Книга Влияние морской силы на Французскую революцию и Империю. Том II. 1802-1812 - Альфред Мэхэн
Шрифт:
Интервал:
Закладка:
Упомянутые события конца 1796 года совпали во времени с заключением Французской республикой тесных союзов с Испанией и Голландией и формальных мирных договоров с Итальянскими государствами. Этими союзами и договорами, в совокупности с Леобенским миром, определились внешние отношения Франции к остальной Европе в апреле 1797 года. В то же время внутренние дела ее приняли тревожный оборот.
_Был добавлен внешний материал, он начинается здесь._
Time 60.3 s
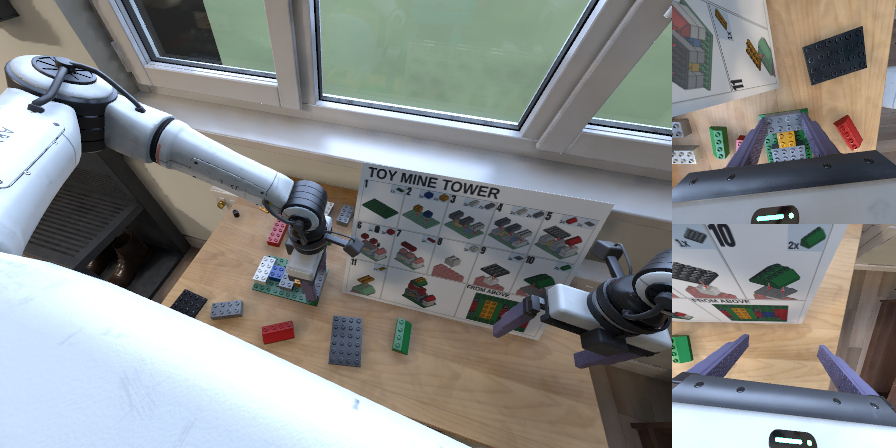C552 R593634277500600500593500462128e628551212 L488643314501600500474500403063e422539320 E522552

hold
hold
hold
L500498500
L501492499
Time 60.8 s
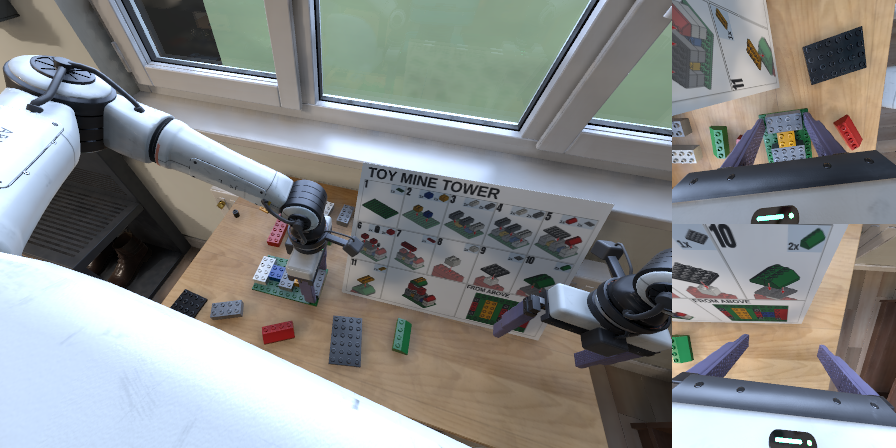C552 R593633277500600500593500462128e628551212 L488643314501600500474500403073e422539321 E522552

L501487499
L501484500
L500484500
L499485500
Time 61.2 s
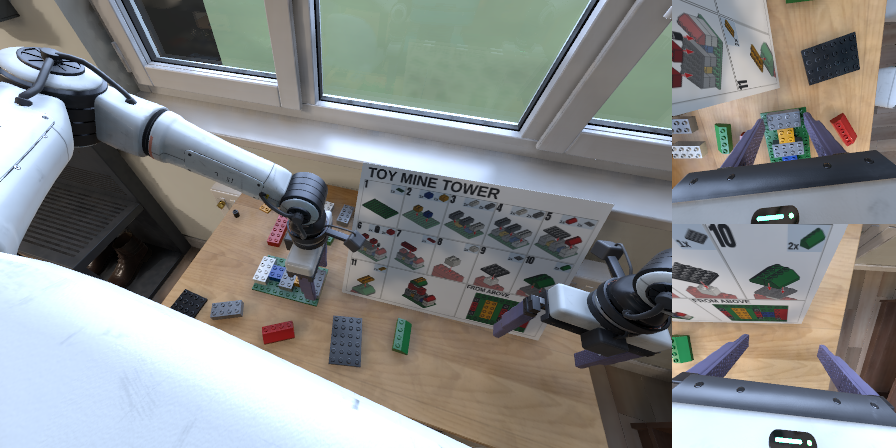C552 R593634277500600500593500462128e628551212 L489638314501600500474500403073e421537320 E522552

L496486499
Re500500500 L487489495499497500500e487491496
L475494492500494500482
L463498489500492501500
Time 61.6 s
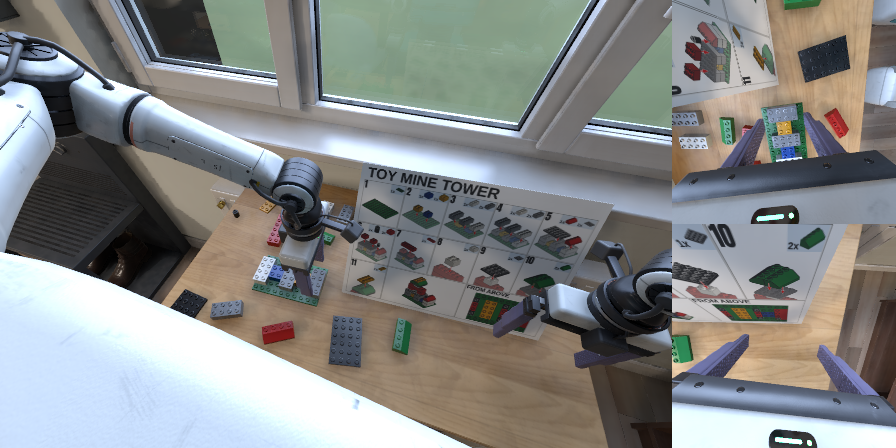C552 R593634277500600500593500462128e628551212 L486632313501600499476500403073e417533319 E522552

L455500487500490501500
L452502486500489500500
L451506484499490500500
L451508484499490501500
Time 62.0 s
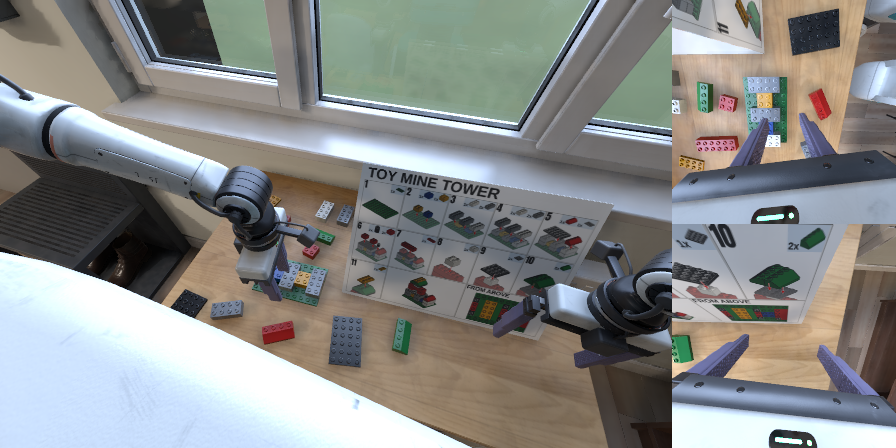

Подошло время к выборам новых членов обеих законодательных палат для замены одной трети прежнего их состава, и в результате оказалось, что все еще под влиянием воспоминания о терроре реакционеры были избраны вновь в таком числе, что составили большинство в обеих палатах, особенно же в нижней. Последняя сразу показала свой характер, избрав большинством голосов в председатели генерала Пишегрю, открыто враждовавшего с Директорией. За этим знаменательным актом последовал целый ряд мероприятий, рассчитанных на то, чтобы создать затруднение для исполнительной власти и ослабить ее деятельность. В течение летних месяцев разлад между законодательной властью и Директорией проявлялся все резче и резче, но реакционеры не сумели вовремя понять знамение той эпохи. Они допустили до того, что – вследствие интриг роялистов и собственных неблагоразумных поступков – стали казаться противниками республиканского правительства, что возбудило опасения Гоша, командовавшего армией на Самбре и Мозеле. Сверх того они прямо поставили на обсуждение вопрос о действиях Бонапарта по I отношению к Венеции, чем вызвали более личную и страстную вражду к себе со стороны блестящего завоевателя Италии. Таким образом, законодательное собрание создало себе оппозицию в лице двух военачальников, которые стояли выше всех других в общественном мнении, возлагавшем на них надежду в вопросе о безопасности Франции, и которые, каждый сообразно своему характеру, воодушевили своими стремлениями вверенные им войска и подготовили их к перевороту. Мятежные речи и тосты стали постоянно раздаваться среди армий, которым республика была дорога скорее по имени, чем по существу дела, и которых легко было заставить думать, что обе палаты замышляют восстановление монархической власти.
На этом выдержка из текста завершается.